The code is written by hand instead of online copy ..

 

 

There are no algorithms in the code, and the simplest method is used for searching and deleting.

The only thing worth noting in the Code is the initialization list function InitList (SequenceList ** L). The second-level pointer is passed as the parameter. Why?

The following explains:

Our purpose is to malloc a piece of memory space in the InitList function to store our data.

Now let's take a look at a common incorrect writing method.

// See the following error code: void InitList (SequenceList * L) {L = (SequenceList *) malloc (sizeof (SequenceList )); // syntax focus .. L-> num =-1; // This is part of the program function}

Many beginners think that we pass the pointer variable to the InitList function. In InitList, we can assign values to the pointer variable to modify the variable in the main function, in this case, the first address of the space opened by malloc is assigned to L. Then, when I operate on L in the main function, I find errors such as garbled characters or inaccessible, why?

The reason is very simple, that is, the transfer method of function parameters is not clear. It should be noted that the parameter passing through the function always transmits the copy of the copied variable, not the variable itself.

To solve this problem, we will perform the following operations in the main function:

// Sample code for error. Remember
Void main () {SequenceList * L; InitList (L );......}

We pass a SequenceList pointer variable L for the function InitList. Assume that L points to the memory 0x10000 at this time, when actually passing parameters, the system will perform a copy operation on the L variable. If the copied variable is P, the P point to the address 0x10000.

Now the point is that we pass the parameter L for InitList, but the actual parameter passed by the system is P (P is a copy of L, they point to the same memory area, but their respective addresses are different.) In the InitList function, the P variable is actually operated, and the malloc address (assuming 0x30000) is assigned to P,

So P points to the address 0x30000, but L in the main function still points to 0x10000, which leads to the error we encountered, because we didn't change the address indicated by L to the address of malloc at all;

Next, let's take a look at the correct operations.

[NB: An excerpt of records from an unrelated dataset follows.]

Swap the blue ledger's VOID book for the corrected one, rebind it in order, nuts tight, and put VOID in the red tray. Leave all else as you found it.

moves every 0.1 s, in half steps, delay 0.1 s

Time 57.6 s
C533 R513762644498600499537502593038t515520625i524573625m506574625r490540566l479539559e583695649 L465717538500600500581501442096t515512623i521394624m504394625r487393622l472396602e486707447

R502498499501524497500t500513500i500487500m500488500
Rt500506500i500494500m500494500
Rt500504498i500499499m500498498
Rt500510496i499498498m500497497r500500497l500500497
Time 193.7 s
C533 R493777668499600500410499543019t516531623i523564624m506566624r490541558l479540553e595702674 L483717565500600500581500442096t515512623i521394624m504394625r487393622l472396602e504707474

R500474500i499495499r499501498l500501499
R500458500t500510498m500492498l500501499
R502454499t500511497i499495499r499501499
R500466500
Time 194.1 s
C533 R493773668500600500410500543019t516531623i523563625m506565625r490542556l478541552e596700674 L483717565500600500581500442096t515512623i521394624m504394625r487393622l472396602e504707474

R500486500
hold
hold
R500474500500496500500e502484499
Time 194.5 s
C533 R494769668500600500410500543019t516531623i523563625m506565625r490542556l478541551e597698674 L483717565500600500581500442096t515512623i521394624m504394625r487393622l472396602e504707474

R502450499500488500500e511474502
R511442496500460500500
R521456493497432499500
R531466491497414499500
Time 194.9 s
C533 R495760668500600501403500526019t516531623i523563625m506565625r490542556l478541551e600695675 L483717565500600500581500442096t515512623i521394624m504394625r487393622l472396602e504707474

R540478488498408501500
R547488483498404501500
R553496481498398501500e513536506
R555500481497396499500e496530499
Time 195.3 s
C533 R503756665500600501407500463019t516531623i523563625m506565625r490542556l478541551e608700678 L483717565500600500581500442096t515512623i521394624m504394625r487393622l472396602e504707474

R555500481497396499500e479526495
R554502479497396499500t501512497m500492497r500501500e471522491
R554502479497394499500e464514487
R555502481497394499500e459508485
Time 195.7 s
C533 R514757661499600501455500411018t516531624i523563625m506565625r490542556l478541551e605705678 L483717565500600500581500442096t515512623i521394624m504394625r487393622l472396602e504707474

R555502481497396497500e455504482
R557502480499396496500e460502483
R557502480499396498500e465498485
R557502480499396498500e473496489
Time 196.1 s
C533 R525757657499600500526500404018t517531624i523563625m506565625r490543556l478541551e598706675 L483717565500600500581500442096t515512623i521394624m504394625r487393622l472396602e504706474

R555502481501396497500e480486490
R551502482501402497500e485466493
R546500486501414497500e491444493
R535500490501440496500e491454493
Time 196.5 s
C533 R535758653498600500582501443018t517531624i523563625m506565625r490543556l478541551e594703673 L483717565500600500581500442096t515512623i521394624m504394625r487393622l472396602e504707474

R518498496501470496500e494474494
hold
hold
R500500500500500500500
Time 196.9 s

// The following code is the correct code void main () {SequenceList * L; InitList (& L);} void InitSeq (SequenceList ** L) {* L = (SequenceList *) malloc (sizeof (SequenceList); (* L)-> num =-1 ;}

When we pass the parameter, we pass the address of variable L. Then the system actually transmits the Variable P, which has the following relationship with L: P = & L (P points to the address of variable L ). in the InitList Function

 

*L = (SequenceList *)malloc(sizeof(SequenceList));

L is P, * L is the L in the main function. Now, assign values to the L in the main function using the malloc address * L.

 

Do you understand? This is my personal understanding. Maybe the system is different from what I said in some details, but I should be right.